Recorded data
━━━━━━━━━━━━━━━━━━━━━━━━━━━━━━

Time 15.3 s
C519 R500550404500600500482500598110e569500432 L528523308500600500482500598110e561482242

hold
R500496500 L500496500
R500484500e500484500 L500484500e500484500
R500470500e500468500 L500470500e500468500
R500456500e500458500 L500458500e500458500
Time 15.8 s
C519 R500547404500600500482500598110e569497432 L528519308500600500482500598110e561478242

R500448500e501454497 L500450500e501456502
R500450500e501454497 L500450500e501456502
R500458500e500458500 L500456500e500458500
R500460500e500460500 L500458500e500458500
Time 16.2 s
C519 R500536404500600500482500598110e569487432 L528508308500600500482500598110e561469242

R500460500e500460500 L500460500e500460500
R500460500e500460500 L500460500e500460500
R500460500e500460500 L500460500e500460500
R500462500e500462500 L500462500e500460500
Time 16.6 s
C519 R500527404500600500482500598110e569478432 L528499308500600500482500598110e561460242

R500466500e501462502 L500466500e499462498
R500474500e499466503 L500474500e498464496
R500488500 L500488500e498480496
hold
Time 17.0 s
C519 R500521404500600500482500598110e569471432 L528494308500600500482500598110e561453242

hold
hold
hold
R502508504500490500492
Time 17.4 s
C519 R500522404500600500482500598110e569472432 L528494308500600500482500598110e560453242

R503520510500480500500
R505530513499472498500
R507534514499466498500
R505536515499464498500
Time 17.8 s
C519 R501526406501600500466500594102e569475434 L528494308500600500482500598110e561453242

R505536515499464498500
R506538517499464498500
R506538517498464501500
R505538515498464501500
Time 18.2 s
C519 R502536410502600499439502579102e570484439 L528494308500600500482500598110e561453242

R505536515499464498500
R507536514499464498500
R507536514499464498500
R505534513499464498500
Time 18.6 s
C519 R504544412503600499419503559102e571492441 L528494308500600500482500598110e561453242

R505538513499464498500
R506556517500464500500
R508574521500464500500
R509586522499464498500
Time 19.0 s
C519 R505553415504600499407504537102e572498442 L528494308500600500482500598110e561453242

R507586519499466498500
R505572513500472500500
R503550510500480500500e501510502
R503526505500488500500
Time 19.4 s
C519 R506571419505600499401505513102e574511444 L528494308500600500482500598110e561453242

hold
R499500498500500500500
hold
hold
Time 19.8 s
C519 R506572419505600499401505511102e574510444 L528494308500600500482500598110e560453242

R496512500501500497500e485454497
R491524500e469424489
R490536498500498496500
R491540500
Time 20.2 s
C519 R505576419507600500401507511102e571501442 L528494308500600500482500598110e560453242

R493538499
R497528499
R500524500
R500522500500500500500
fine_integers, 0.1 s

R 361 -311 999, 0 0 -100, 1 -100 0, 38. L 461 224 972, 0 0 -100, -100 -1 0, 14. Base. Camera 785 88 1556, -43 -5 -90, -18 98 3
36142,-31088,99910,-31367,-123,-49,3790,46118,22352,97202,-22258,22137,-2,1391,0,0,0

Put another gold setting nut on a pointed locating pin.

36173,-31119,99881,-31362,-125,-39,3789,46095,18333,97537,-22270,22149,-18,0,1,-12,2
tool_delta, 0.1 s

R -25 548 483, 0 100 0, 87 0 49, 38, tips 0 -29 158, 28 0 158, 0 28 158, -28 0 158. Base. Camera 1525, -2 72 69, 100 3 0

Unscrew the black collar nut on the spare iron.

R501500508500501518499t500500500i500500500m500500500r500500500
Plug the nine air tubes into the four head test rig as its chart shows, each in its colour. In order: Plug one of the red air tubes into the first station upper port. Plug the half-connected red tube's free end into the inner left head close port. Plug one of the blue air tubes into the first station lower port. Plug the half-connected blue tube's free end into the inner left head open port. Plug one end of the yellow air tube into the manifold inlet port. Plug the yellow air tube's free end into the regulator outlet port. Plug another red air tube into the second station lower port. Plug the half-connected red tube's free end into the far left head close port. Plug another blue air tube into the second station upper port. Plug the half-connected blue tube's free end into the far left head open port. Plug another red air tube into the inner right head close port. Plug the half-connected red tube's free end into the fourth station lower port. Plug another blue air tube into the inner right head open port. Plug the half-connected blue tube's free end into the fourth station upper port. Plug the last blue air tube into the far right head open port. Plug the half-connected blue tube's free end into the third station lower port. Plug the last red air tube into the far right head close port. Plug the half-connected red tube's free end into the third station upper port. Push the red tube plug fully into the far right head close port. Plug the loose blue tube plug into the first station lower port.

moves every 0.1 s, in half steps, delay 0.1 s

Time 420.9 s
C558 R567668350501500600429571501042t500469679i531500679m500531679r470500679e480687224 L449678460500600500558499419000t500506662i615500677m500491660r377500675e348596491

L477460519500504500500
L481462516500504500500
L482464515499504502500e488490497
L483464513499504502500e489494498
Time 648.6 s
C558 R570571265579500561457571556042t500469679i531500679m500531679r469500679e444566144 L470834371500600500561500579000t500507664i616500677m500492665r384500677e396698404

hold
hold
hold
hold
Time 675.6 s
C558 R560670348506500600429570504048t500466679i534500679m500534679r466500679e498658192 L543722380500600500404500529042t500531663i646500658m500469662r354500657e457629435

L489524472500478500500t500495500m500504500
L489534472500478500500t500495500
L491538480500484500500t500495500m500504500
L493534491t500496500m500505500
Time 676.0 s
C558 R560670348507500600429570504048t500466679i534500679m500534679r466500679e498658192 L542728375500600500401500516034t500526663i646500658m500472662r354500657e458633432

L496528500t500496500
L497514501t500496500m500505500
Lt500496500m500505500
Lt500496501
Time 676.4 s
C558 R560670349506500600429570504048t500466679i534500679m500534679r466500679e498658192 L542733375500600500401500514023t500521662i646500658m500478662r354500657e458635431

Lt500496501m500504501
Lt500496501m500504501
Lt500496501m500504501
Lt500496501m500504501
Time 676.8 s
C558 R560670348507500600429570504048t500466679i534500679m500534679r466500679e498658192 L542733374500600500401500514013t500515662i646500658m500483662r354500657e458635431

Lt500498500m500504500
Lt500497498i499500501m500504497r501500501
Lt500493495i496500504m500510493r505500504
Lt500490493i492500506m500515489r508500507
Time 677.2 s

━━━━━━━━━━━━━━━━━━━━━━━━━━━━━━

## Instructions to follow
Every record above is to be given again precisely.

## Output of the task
Time 15.3 s
C519 R500550404500600500482500598110e569500432 L528523308500600500482500598110e561482242

hold
R500496500 L500496500
R500484500e500484500 L500484500e500484500
R500470500e500468500 L500470500e500468500
R500456500e500458500 L500458500e500458500
Time 15.8 s
C519 R500547404500600500482500598110e569497432 L528519308500600500482500598110e561478242

R500448500e501454497 L500450500e501456502
R500450500e501454497 L500450500e501456502
R500458500e500458500 L500456500e500458500
R500460500e500460500 L500458500e500458500
Time 16.2 s
C519 R500536404500600500482500598110e569487432 L528508308500600500482500598110e561469242

R500460500e500460500 L500460500e500460500
R500460500e500460500 L500460500e500460500
R500460500e500460500 L500460500e500460500
R500462500e500462500 L500462500e500460500
Time 16.6 s
C519 R500527404500600500482500598110e569478432 L528499308500600500482500598110e561460242

R500466500e501462502 L500466500e499462498
R500474500e499466503 L500474500e498464496
R500488500 L500488500e498480496
hold
Time 17.0 s
C519 R500521404500600500482500598110e569471432 L528494308500600500482500598110e561453242

hold
hold
hold
R502508504500490500492
Time 17.4 s
C519 R500522404500600500482500598110e569472432 L528494308500600500482500598110e560453242

R503520510500480500500
R505530513499472498500
R507534514499466498500
R505536515499464498500
Time 17.8 s
C519 R501526406501600500466500594102e569475434 L528494308500600500482500598110e561453242

R505536515499464498500
R506538517499464498500
R506538517498464501500
R505538515498464501500
Time 18.2 s
C519 R502536410502600499439502579102e570484439 L528494308500600500482500598110e561453242

R505536515499464498500
R507536514499464498500
R507536514499464498500
R505534513499464498500
Time 18.6 s
C519 R504544412503600499419503559102e571492441 L528494308500600500482500598110e561453242

R505538513499464498500
R506556517500464500500
R508574521500464500500
R509586522499464498500
Time 19.0 s
C519 R505553415504600499407504537102e572498442 L528494308500600500482500598110e561453242

R507586519499466498500
R505572513500472500500
R503550510500480500500e501510502
R503526505500488500500
Time 19.4 s
C519 R506571419505600499401505513102e574511444 L528494308500600500482500598110e561453242

hold
R499500498500500500500
hold
hold
Time 19.8 s
C519 R506572419505600499401505511102e574510444 L528494308500600500482500598110e560453242

R496512500501500497500e485454497
R491524500e469424489
R490536498500498496500
R491540500
Time 20.2 s
C519 R505576419507600500401507511102e571501442 L528494308500600500482500598110e560453242

R493538499
R497528499
R500524500
R500522500500500500500
fine_integers, 0.1 s

R 361 -311 999, 0 0 -100, 1 -100 0, 38. L 461 224 972, 0 0 -100, -100 -1 0, 14. Base. Camera 785 88 1556, -43 -5 -90, -18 98 3
36142,-31088,99910,-31367,-123,-49,3790,46118,22352,97202,-22258,22137,-2,1391,0,0,0

Put another gold setting nut on a pointed locating pin.

36173,-31119,99881,-31362,-125,-39,3789,46095,18333,97537,-22270,22149,-18,0,1,-12,2
tool_delta, 0.1 s

R -25 548 483, 0 100 0, 87 0 49, 38, tips 0 -29 158, 28 0 158, 0 28 158, -28 0 158. Base. Camera 1525, -2 72 69, 100 3 0

Unscrew the black collar nut on the spare iron.

R501500508500501518499t500500500i500500500m500500500r500500500
Plug the nine air tubes into the four head test rig as its chart shows, each in its colour. In order: Plug one of the red air tubes into the first station upper port. Plug the half-connected red tube's free end into the inner left head close port. Plug one of the blue air tubes into the first station lower port. Plug the half-connected blue tube's free end into the inner left head open port. Plug one end of the yellow air tube into the manifold inlet port. Plug the yellow air tube's free end into the regulator outlet port. Plug another red air tube into the second station lower port. Plug the half-connected red tube's free end into the far left head close port. Plug another blue air tube into the second station upper port. Plug the half-connected blue tube's free end into the far left head open port. Plug another red air tube into the inner right head close port. Plug the half-connected red tube's free end into the fourth station lower port. Plug another blue air tube into the inner right head open port. Plug the half-connected blue tube's free end into the fourth station upper port. Plug the last blue air tube into the far right head open port. Plug the half-connected blue tube's free end into the third station lower port. Plug the last red air tube into the far right head close port. Plug the half-connected red tube's free end into the third station upper port. Push the red tube plug fully into the far right head close port. Plug the loose blue tube plug into the first station lower port.

moves every 0.1 s, in half steps, delay 0.1 s

Time 420.9 s
C558 R567668350501500600429571501042t500469679i531500679m500531679r470500679e480687224 L449678460500600500558499419000t500506662i615500677m500491660r377500675e348596491

L477460519500504500500
L481462516500504500500
L482464515499504502500e488490497
L483464513499504502500e489494498
Time 648.6 s
C558 R570571265579500561457571556042t500469679i531500679m500531679r469500679e444566144 L470834371500600500561500579000t500507664i616500677m500492665r384500677e396698404

hold
hold
hold
hold
Time 675.6 s
C558 R560670348506500600429570504048t500466679i534500679m500534679r466500679e498658192 L543722380500600500404500529042t500531663i646500658m500469662r354500657e457629435

L489524472500478500500t500495500m500504500
L489534472500478500500t500495500
L491538480500484500500t500495500m500504500
L493534491t500496500m500505500
Time 676.0 s
C558 R560670348507500600429570504048t500466679i534500679m500534679r466500679e498658192 L542728375500600500401500516034t500526663i646500658m500472662r354500657e458633432

L496528500t500496500
L497514501t500496500m500505500
Lt500496500m500505500
Lt500496501
Time 676.4 s
C558 R560670349506500600429570504048t500466679i534500679m500534679r466500679e498658192 L542733375500600500401500514023t500521662i646500658m500478662r354500657e458635431

Lt500496501m500504501
Lt500496501m500504501
Lt500496501m500504501
Lt500496501m500504501
Time 676.8 s
C558 R560670348507500600429570504048t500466679i534500679m500534679r466500679e498658192 L542733374500600500401500514013t500515662i646500658m500483662r354500657e458635431

Lt500498500m500504500
Lt500497498i499500501m500504497r501500501
Lt500493495i496500504m500510493r505500504
Lt500490493i492500506m500515489r508500507
Time 677.2 s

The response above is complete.